In 1985, Abraham and Chang13
demonstrated reduced ability of T lymphocytes to respond to the mitogens concanavalin A and phytohemagglutinin following traumatic injury. Later, it was discovered that the period of immunoparalysis after trauma was characterized by increased expression of inhibitory coreceptors (PD-1, CD47, CTLA4) on T lymphocytes and decreased expression of coactivator receptors such as CD28 on lymphocytes.14
This altered phenotype of lymphocytes correlated with diminished proliferation response contributing to anergy. Most significantly, a relationship between the loss of cell-mediated immunity in patients following traumatic injury, and the development of sepsis and late death had been established.12,15
As investigators began to look at lymphocyte function in sepsis (as opposed to trauma), it was clear that similar, if not identical patterns of dys-function were occurring. For example, it was shown that patients who have sepsis exhibit defects in their T lymphocytes, because the cells fail to proliferate in response to mitogenic stimuli and also fail to produce IL-2 or -12.16–18
Activated CD4 T-cells can be subdivided into two functionally distinct, highly polarized subsets, termed type 1 helper T-cell (Th1) and type 2 helper T-cell (Th2), depending on their pattern of lymphokine secretion and related functional activities. They secrete either cytokines with inflammatory Th1 properties, including TNF-α, interferon-γ, and IL-2, or cytokines with more anti-inflammatory Th2 properties (eg, IL-4 and -10). Lymphocytes from patients with burns or sepsis have reduced levels of Th1 cytokines but increased levels of the Th2 cytokines IL-4 and -10, and reversal of the Th2 response improves survival among patients who have sepsis.17,18
Some newer studies, however, show a somewhat different picture. For example, global down-regulation of Th1 and Th2 responses in patients after sepsis or severe trauma also has been observed.19,20
This suggests that there may be complete down-regulation of T-cell effector response rather than a shift to an anti-inflammatory response. Similarly, Heidecke and colleagues16
examined T-cell function in patients who had peritonitis and found that they had decreased Th1 function without increased Th2 cytokine production. In this study, effective T-cell proliferation and cytokine secretion correlated with mortality.

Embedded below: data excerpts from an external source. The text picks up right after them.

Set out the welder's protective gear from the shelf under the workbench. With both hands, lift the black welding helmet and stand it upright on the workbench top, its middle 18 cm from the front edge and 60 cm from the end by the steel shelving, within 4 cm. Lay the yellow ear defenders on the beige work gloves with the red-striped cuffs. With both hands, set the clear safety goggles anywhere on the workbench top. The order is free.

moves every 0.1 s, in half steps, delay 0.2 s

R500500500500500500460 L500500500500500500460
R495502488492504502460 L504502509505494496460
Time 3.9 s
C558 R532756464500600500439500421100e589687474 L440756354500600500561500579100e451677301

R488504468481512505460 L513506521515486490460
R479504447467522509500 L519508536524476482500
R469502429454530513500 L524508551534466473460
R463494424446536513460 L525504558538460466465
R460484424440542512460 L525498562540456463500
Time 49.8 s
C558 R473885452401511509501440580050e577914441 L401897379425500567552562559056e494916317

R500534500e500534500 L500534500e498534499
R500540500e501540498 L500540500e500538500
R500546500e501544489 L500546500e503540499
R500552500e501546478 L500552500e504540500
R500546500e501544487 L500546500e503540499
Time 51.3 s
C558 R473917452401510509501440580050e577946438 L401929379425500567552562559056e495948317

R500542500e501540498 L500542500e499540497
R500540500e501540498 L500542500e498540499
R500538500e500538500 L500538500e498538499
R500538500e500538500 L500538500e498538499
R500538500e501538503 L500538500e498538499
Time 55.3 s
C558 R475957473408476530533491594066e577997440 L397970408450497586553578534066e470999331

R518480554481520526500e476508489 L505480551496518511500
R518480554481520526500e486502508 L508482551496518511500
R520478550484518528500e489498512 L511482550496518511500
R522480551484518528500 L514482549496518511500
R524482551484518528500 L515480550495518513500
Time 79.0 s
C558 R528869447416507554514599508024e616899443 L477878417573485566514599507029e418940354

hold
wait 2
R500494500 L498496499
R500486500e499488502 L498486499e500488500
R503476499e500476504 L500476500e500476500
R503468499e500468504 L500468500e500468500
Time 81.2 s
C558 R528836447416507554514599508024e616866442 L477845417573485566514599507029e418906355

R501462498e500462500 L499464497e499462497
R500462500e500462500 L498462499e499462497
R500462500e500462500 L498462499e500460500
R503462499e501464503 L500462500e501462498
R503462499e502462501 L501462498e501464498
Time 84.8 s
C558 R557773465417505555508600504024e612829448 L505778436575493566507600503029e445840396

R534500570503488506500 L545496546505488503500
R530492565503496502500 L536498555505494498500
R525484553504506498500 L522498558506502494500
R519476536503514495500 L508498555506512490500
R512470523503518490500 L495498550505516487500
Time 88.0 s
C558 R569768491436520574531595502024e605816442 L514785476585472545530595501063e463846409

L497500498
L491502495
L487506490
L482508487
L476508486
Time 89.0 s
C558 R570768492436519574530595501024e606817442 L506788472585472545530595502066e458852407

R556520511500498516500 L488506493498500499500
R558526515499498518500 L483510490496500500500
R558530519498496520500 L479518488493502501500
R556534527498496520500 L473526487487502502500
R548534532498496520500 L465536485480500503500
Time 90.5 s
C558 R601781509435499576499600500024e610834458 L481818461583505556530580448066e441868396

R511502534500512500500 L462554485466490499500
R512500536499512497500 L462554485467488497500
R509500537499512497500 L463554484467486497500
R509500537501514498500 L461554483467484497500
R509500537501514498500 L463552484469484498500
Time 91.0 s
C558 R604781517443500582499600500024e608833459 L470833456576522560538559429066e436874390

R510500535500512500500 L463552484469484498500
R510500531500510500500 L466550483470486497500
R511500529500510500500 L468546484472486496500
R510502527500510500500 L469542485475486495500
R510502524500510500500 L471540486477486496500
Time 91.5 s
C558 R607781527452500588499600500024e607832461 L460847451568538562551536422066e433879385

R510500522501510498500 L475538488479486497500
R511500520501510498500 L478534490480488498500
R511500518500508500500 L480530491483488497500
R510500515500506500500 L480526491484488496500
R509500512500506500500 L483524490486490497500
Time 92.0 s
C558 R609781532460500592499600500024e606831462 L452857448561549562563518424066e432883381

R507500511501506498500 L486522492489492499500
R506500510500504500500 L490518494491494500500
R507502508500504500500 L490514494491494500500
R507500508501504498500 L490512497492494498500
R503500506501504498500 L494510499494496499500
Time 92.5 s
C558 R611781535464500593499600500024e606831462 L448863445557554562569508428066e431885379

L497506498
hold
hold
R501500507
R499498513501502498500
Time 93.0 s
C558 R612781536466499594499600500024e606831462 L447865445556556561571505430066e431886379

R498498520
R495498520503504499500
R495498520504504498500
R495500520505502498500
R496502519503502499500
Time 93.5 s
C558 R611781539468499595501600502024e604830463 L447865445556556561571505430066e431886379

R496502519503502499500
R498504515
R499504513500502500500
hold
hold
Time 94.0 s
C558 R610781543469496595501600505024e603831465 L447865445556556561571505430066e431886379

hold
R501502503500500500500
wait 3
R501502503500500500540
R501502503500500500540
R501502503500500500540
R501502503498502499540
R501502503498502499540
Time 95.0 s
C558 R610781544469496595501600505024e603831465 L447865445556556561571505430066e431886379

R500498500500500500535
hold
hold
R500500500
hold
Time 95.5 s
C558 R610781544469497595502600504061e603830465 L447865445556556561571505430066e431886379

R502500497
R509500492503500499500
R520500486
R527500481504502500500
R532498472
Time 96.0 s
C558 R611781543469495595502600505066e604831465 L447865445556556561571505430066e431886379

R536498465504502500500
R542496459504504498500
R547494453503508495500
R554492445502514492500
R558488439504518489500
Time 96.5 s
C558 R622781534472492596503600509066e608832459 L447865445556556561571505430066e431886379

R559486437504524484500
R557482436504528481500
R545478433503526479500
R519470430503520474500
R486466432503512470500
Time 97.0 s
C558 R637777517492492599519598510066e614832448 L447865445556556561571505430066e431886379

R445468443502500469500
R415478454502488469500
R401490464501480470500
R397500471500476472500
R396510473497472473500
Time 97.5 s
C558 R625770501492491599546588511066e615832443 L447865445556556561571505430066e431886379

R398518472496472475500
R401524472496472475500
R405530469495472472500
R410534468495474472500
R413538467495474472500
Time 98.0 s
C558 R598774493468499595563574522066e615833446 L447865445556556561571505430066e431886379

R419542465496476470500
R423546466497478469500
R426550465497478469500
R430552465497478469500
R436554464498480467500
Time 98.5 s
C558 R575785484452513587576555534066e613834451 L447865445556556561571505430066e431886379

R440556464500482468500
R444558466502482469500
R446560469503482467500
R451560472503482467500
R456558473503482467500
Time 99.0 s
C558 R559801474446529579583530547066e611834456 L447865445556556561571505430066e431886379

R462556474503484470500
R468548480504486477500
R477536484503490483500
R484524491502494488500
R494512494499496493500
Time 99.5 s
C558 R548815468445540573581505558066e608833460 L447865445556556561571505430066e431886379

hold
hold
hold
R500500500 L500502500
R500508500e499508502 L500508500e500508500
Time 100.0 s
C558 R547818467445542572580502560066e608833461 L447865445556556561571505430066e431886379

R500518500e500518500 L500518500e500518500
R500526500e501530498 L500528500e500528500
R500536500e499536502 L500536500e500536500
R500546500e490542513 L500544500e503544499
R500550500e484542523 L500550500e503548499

More recent findings have been identified a role for other regulatory T-cell populations suppressing T-cell immunity, including natural killer T-cells (NKT) and Gamma delta T-cells (γδ). Blocking the activation of NKT cells by means of an anti-CD1d antibody prevented this immune suppression.21
Using a model of burn injury on γδ T-cell deficient mice, Schwacha and colleagues22
demonstrated a reduced production of proinflammatory cytokines, suggesting that γδ T-cells played an important role in postburn survival. The exact mechanisms by which these regulatory lymphocyte subsets affect the immune response remain subjects of controversy but may represent future therapeutic targets in the management of sepsis.